Bitcoin's total market value has returned to the 8th position among global assets, with prices still oscillating at high levels. Off-market sentiment has shifted from panic to cautious optimism, more of an expectation of 'after a big drop, will there be a wave of recovery' rather than a confirmed new round of a major bull market.
KOLs (such as Banmuxia and others) have publicly emphasized that the probability of around 80,000 US dollars being the 'stage bottom' is increasing, but he has also repeatedly adjusted his own idea of the 'bottom' before. This kind of viewpoint seems more like finding anchor points for emotions, rather than being a trading signal that can be used for all-in bets.

Multiple Bitcoin-related companies continue to increase their holdings or make efforts: B HODL has bought 2 more BTC, raising its holdings to approximately 155 BTC, viewing Bitcoin as a long-term reserve asset, while also earning money through lightning network operations; these 'small Bitcoin treasury stocks' are quietly expanding.
Bitcoin media and conference giant BTC Inc has appointed Brandon Green as the new CEO, revealing that revenue for the first 9 months of this year is approximately $61.9 million, a year-on-year increase of about 140%. The continued expansion of Bitcoin Magazine and global conferences indicates that the 'content and conference business' surrounding BTC is developing rapidly in this cycle.

In the DeFi space, 1inch has released a report on a 'liquidity crisis': 80%-95% of the funds in mainstream DEX pools are actually idle, and many retail LPs not only fail to earn fees but also suffer overall losses due to impermanent loss; the Aqua protocol launched by 1inch attempts to serve multiple strategies with the same funds to improve capital efficiency.
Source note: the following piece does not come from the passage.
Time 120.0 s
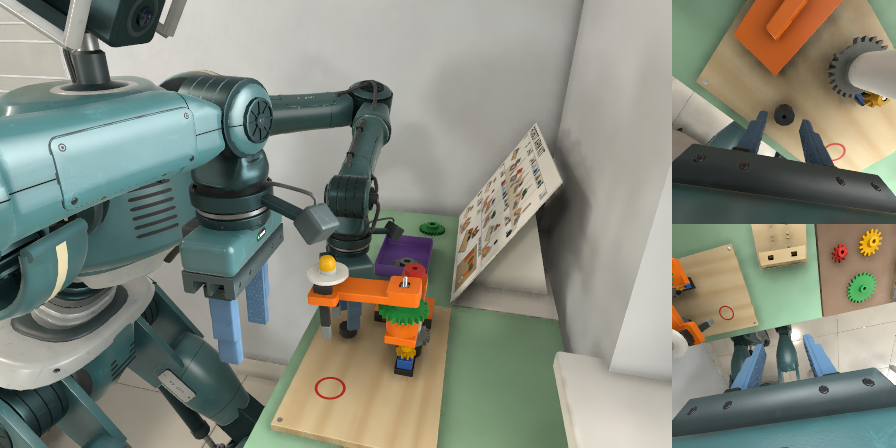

The 1inch team wallet withdrew about 6.01 million 1INCH from Binance in the past several hours, once again 'supporting the floor'; however, based on historical experience, team withdrawals may indicate a long-term bullish outlook or be for other purposes. A single action is difficult to directly infer pricing conclusions and is more suitable as a sentiment reference.
A '1 in 180 million probability event' occurred in Bitcoin mining: an enthusiast with only 6 TH/s of computing power solo mined a block through the Solo CK mining pool, receiving approximately 3.146 BTC in rewards, worth about $260,000 at current market prices. This feels more like a 'lottery win' and reminds small miners that in today's high-computing environment, solo mining is more about sentiment than a stable business model. CoinDesk+1
XRP has been impacted by significant whale sell-offs, with nearly 200 million sold in the last 48 hours. Coupled with an overall market correction, the price has been pushed into the extremely oversold zone on technical indicators; at the same time, the newly launched XRP ETF is performing well, forming a structure of 'spot selling while institutions slowly buy'. Short-term volatility remains high, and retail investors looking to buy the dip need to be psychologically prepared for fluctuations.
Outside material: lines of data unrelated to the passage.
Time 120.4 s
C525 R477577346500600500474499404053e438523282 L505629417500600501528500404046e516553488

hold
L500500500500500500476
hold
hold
Coinbase's derivatives business plans to launch 7×24 hours perpetual contracts with a 5-year expiration for a batch of altcoins such as SHIB, BCH, and DOGE, indicating that mainstream compliant exchanges are increasing their tool offerings for 'sentiment coins/established altcoins'. However, leveraged products themselves amplify volatility and liquidation risks, which may not be suitable for most novices.
A report analyzing Strategy (MSTR)'s Bitcoin balance sheet indicates that after this round of Bitcoin retracement, the company's overall holdings are close to breakeven. However, there is currently no immediate risk of liquidation or default. The real test will come in 18 months when convertible bonds mature; if the market remains depressed during that time, their refinancing costs may increase.
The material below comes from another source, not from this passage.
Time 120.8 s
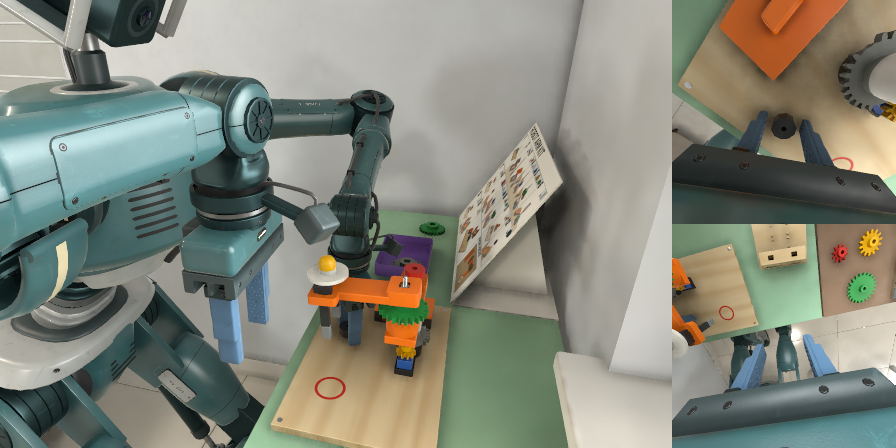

DeFi research also reminds us that currently about $12 billion of DeFi liquidity is in a 'lying flat' state, with more than half of retail LPs actually losing money. This structural issue is far more worthy of long-term attention than short-term price fluctuations.
Alpha and airdrop activities continue to be lively: various social games on the Sui chain and trading competitions are emerging, with thresholds including trading volume, points, and portfolio returns. The potential rewards and risks are both high, and it essentially remains a 'high-volatility gamble', more suitable as a small position experiment rather than a primary profit-making method.
Overall, today presents a combination of 'macro sentiment tightening + institutional slow positioning + high volatility speculation from retail investors'. The Bitcoin narrative has not fundamentally changed, but both short-term prices and sentiment are extreme.
Just a reminder: don't rush to go all in just because you see 'the bottom of the stage' or 'a great buying point'; timing and position are always more important than catching the lowest point.